复杂山地条件下的超高层建筑风效应及气动优化研究

The mountainous cities such as Chongqing etc. have witnessed the rapidly increasing trend of super-tall buildings in recent years. However, the topographic effects can influence both the wind velocities and veering winds, thereby resulting in the asymmetric wind loads and probably significant torsional moments. Furthermore, the wind characteristics are quite complex under the hilly terrain conditions. Consequently, it is of great urgency to improve the wind-resistant performance of super-tall buildings under complex terrain conditions. This proposed study aims to investigate the wind effects and aerodynamic optimization of super-tall buildings under complex terrain conditions by combining the field measurements, wind tunnel tests and numerical simulations. And the proposed study is composed of four closely related tasks. Task 1 is to study the wind characteristics under complex terrain conditions and develop the veering wind model on the basis of the established field measurement platform. Task 2 is to elucidate the effects of veering wind on the aerodynamic forces of super-tall buildings by the wind tunnel tests. Task 3 is to perform the high-fidelity simulations of topographic effects on the super-tall buildings under complex terrain conditions in the cross-validation against the corresponding field data and experimental measurements. Task 4 is to propose the data fusion algorithm of the CFD-driven deep learning for the aerodynamic optimization of super-tall buildings under complex terrain conditions. The outputs of the proposed study will further our understanding of wind characteristics over complex terrains, reveal the mechanism of veering winds on the aerodynamic forces of super-tall buildings, and enhance the wind-resistant optimization design of super-tall buildings.

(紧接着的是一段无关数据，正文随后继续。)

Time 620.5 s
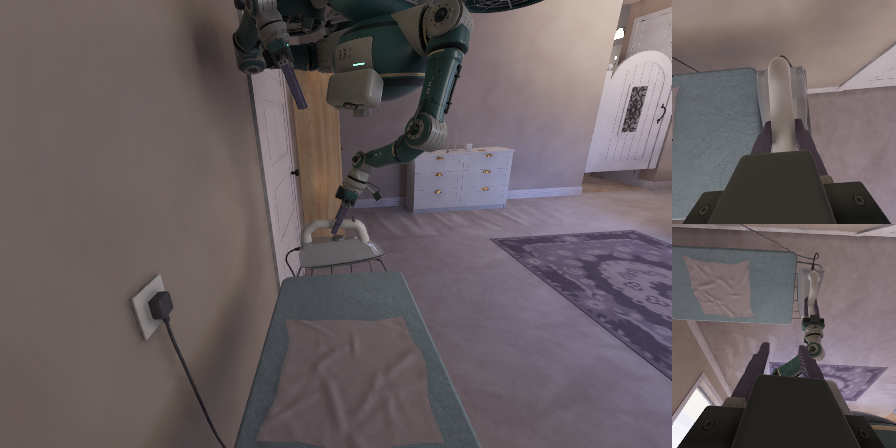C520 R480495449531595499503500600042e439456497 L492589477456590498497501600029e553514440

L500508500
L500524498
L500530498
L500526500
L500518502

近年来重庆等山地城市出现越来越多的超高层建筑，而山地环境不仅影响风速，也使得风向沿垂直方面偏转明显，这将导致超高层建筑出现显著的非对称荷载和扭转荷载。因此，亟需针对山地风场下的超高层建筑抗风性能开展研究。本项目采用现场实测、风洞试验以及数值模拟综合研究方法，研究复杂山地条件下的超高层建筑风效应作用机理及气动优化方法。主要研究内容包括：①基于山地风场现场实测平台，获得山地风场特性并发展偏转风（风向角垂直变化）模型；②根据山地风场模型，采用风洞试验研究风向偏转对超高层建筑气动力的影响；③发展针对山地风场下超高层建筑风效应的高保真数值模拟方法，并结合现场实测和风洞试验进行验证；④研究深度学习与数值模拟数据融合算法，提出超高层建筑一体化气动优化方法。本项目的研究成果将加深山地风场特征的理解，揭示偏转风对超高层建筑风效应的作用机理，完善超高层建筑抗风优化设计方法，具有重要的理论和工程实际意义。

本项目针对复杂地形影响下工程结构风效应评估的需求，紧密围绕复杂风场下工程结构风效应评估和模拟方法开展研究。以非稳态的大涡模拟湍流模型为基础进行数值仿真，建立了理想山地湍流风场的精细化大涡模拟方法框架，并基于深度学习方法建立了能处理风速时空信息的多点风速同步预测神经网络模型。同时，本项目结合风洞试验和数值模拟，开展了偏转风场下不同长宽比超高层建筑气动荷载及气弹响应研究，揭示了偏转风场对超高层建筑的作用机理。此外，本研究发展了大气边界层湍流风场生成技术、建筑气动荷载模拟技术，建立了结构风效应评估云计算平台。本项目的研究成果为复杂山地条件下高柔建筑结构风效应评估提供坚实的理论基础和实用的技术手段。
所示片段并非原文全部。